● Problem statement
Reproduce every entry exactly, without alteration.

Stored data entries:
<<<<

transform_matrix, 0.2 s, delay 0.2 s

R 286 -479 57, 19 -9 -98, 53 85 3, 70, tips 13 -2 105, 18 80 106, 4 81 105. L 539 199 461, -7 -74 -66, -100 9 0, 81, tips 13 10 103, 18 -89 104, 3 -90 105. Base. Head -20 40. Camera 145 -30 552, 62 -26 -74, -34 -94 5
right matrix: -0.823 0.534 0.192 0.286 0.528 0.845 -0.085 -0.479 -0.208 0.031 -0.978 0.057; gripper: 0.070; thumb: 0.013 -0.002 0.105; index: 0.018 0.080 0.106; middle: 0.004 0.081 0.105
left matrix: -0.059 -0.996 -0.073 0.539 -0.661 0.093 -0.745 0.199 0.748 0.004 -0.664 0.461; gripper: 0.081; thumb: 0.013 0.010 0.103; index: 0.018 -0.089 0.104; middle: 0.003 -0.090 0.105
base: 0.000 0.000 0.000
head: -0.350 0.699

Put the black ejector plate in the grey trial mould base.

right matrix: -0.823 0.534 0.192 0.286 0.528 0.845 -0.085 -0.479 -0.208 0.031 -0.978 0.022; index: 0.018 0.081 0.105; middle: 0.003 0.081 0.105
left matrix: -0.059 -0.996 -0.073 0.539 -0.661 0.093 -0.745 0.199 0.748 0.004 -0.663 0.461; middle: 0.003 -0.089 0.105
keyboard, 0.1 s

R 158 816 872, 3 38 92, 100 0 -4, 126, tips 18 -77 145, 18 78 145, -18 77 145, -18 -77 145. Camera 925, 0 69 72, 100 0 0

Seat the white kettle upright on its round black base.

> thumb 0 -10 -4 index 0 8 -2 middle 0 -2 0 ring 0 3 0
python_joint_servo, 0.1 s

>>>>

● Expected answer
transform_matrix, 0.2 s, delay 0.2 s

R 286 -479 57, 19 -9 -98, 53 85 3, 70, tips 13 -2 105, 18 80 106, 4 81 105. L 539 199 461, -7 -74 -66, -100 9 0, 81, tips 13 10 103, 18 -89 104, 3 -90 105. Base. Head -20 40. Camera 145 -30 552, 62 -26 -74, -34 -94 5
right matrix: -0.823 0.534 0.192 0.286 0.528 0.845 -0.085 -0.479 -0.208 0.031 -0.978 0.057; gripper: 0.070; thumb: 0.013 -0.002 0.105; index: 0.018 0.080 0.106; middle: 0.004 0.081 0.105
left matrix: -0.059 -0.996 -0.073 0.539 -0.661 0.093 -0.745 0.199 0.748 0.004 -0.664 0.461; gripper: 0.081; thumb: 0.013 0.010 0.103; index: 0.018 -0.089 0.104; middle: 0.003 -0.090 0.105
base: 0.000 0.000 0.000
head: -0.350 0.699

Put the black ejector plate in the grey trial mould base.

right matrix: -0.823 0.534 0.192 0.286 0.528 0.845 -0.085 -0.479 -0.208 0.031 -0.978 0.022; index: 0.018 0.081 0.105; middle: 0.003 0.081 0.105
left matrix: -0.059 -0.996 -0.073 0.539 -0.661 0.093 -0.745 0.199 0.748 0.004 -0.663 0.461; middle: 0.003 -0.089 0.105
keyboard, 0.1 s

R 158 816 872, 3 38 92, 100 0 -4, 126, tips 18 -77 145, 18 78 145, -18 77 145, -18 -77 145. Camera 925, 0 69 72, 100 0 0

Seat the white kettle upright on its round black base.

> thumb 0 -10 -4 index 0 8 -2 middle 0 -2 0 ring 0 3 0
python_joint_servo, 0.1 s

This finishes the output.